Jumat, 20 April 2012

Model Pembelajaran Lingkungan 1

Meyakini bahwa pendidikan lingkungan (secara formal) merupakan obat mujarab untuk mengendalikan berbagai kerusakan lingkungan, masih memerlukan diskusi yang agak panjang. Berbagai fakta menjadi bukti, penggundulan hutan 2 juta - 2,5 juta hektare per tahun tidak semata-mata akibat ulah perambah hutan, tetapi sebagian besar justru akibat perilaku para pengusaha HPH yang tidak bertanggung jawab. Kita tahu pasti, tingkat pendidikan para pengusaha relatif tinggi.

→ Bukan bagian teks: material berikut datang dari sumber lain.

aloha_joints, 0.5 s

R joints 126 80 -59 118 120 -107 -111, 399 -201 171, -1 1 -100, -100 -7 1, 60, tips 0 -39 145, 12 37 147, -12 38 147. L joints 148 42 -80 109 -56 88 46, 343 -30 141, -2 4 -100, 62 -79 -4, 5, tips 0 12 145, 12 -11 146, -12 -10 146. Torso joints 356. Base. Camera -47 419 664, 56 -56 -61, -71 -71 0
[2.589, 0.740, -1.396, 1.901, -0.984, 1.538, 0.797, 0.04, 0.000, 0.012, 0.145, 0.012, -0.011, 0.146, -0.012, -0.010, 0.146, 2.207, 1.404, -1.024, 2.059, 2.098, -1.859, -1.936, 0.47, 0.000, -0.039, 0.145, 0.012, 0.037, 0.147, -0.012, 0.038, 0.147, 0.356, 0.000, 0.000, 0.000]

Hal yang sama terjadi di birokrasi. Pada era otonomi daerah ini, setiap pemerintah berupaya mencari berbagai terobosan untuk meningkatkan pendapatan asli daerah (PAD)-nya. Eksploitasi sumber daya alam secara berlebihan untuk menggenjot penerimaan PAD perlu dipikirkan ulang. Pola pikir sesaat, seperti kesediaan sebuah kabupaten di Kalimantan sebagai tempat pembuangan limbah gunung berapi dari Pemerintah Jepang dengan kompensasi dana Rp 300 miliar - Rp 400 miliar, perlu ditinggalkan.

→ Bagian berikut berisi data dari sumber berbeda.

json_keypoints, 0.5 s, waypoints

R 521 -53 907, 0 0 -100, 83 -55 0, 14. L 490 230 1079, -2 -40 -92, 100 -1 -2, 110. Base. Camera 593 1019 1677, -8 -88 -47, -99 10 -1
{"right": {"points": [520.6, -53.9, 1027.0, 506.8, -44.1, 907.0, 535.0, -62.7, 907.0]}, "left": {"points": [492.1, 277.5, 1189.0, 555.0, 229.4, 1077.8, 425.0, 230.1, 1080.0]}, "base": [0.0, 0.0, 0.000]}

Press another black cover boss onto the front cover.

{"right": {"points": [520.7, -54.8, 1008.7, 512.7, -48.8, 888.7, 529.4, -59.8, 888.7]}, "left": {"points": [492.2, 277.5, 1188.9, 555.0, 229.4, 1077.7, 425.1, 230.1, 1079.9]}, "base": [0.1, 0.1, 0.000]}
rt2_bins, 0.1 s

Untuk memulihkan lingkungan yang rusak diperlukan biaya yang sangat besar. Sebagai gambaran, untuk mengatasi banjir pasang yang diakibatkan amblesnya tanah dan masih bersifat lokal (Semarang) diperlukan biaya sekitar Rp 10 miliar; tidak sebanding dengan besar pajak yang disumbangkan kegiatan-kegiatan fisik (industri, perumahan, dan lain-lain).
Di sisi lain, masyarakat tradisional yang tak bersentuhan dengan pendidikan lingkungan secara formal telah memiliki kearifan lingkungan secara turun-temurun. Kearifan lingkungan yang dikemas dalam bentuk tradisi dapat ditemukan pada tradisi taruban yang berkembang pada masyarakat Kampung Naga, Tasikmalaya, Jawa Barat. Masyarakat dilarang menebang pohon di Hutan Biuk. Jika terpaksa menebang, ia harus menempatkan kaki kirinya di Hutan Biuk, sedangkan kaki kanannya di sungai; sesuatu yang tidak mungkin dilakukan. Petani Jawa mengenal nyabuk gunung untuk mengendalikan erosi; hal yang sama dilakukan oleh petani Sunda dengan istilah ngais gunung.
Tradisi kajang di Sulawesi Selatan memuat prasyarat kewibawaan seorang pemimpin dalam menjaga kelestarian lingkungan. Kepada para pejabat diajarkan: jika tanaman menjadi, ikan bersibak, air tuwak menetes dan kayu bersemi, air mengalir terus maka engkaulah akan menjadi karaeng terus-menerus.
Pada masyarakat Bali, di samping dikenal subaknya, setiap pekarangan rumah Bali dipisahkan menjadi tiga mintakat, yaitu parahyangan, pawongan, dan palemahan. Pada mintakat parahyangan ditanam semua tanaman yang berbunga atau tanaman untuk sesaji atau yadnya; dan dibangun sebuah pura sebagai lambang hubungan antara manusia dan penciptanya.
Pada mintakat pawongan ditanam berbagai jenis buah-buahan yang diperuntukkan bagi tamu dan tetangga sekitar, sedangkan mintakat palemahan digunakan untuk menempatkan kandang ternak, kolam ikan, maupun tanaman besar.